Initially, her focus was on permanent placement. That changed when she was at a social function in the early 1980s and an official from a public utilities company asked if she did temporary staffing. "I said, 'I can do temporary staffing.' And I was asked if I could come out and talk about how I would approach that for a small project."

That project turned into many others, and she placed temporary workers for various companies in the Los Angeles area. Soon, she moved into San Francisco and Phoenix. "We made those moves by customer request," she explains. "We never went out to 'build it and they will come.'"

One of the places where the company has a presence is her hometown of Tarboro, N.C., where she grew up as one of 11 children. Howroyd, sitting in her expansive office, beams and becomes a bit misty-eyed when talking about her triumphant return to Carolina.

"When we returned to North Carolina I learned from my mother that the house that was used to open our business had been a house that she'd actually gone to sell peanuts to some ladies who lived there when she was a student," she says. "She was asked to go to the back door because as a young colored girl she wasn't to approach the front door."

As company officials and locals walked into the home, Howroyd says her mother sat there glowing as she greeted guests.

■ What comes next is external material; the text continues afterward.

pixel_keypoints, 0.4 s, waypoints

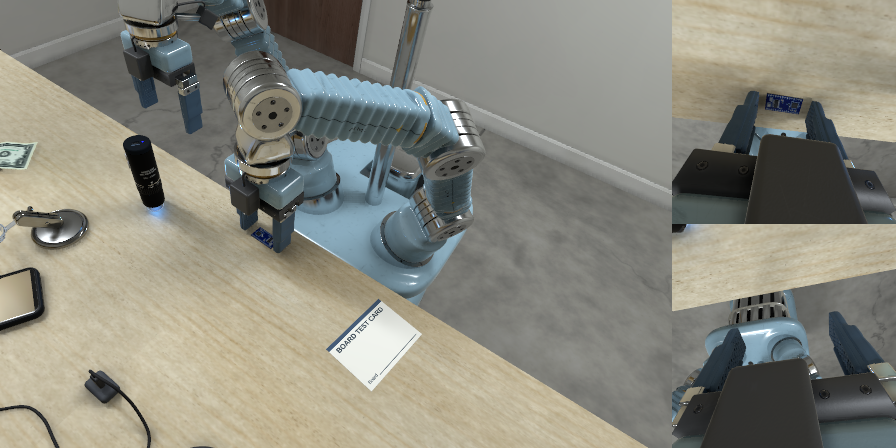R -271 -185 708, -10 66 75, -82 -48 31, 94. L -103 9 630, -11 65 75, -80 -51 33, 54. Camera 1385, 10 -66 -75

"I said, "Mama, you're just glowing.' And she explained that it was such a joy for her to be able to welcome people through the front door."

Howroyd is a graduate of North Carolina A&T University as are several of her family members. She is a tremendous booster of historically Black colleges and universities.

Actually, she is more than just a big booster. Recently, she made a pledge of $10 million to her alma mater. She wants others to support Black colleges and acknowledge that their graduates are every bit as good as those from primarily White universities.

"Some of these HBCUs graduate some of the best and brightest talent in this world, and I see it everywhere. So, I'm enthusiastic that we have graduates from these schools in our company."

In addition to North Carolina A&T, Howroyd has also donated $10 million to the University of Southern California. She wants to make a statement that she appreciates the university's commitment to inner-city Los Angeles. "I appreciate that it appreciates its urban location," she says.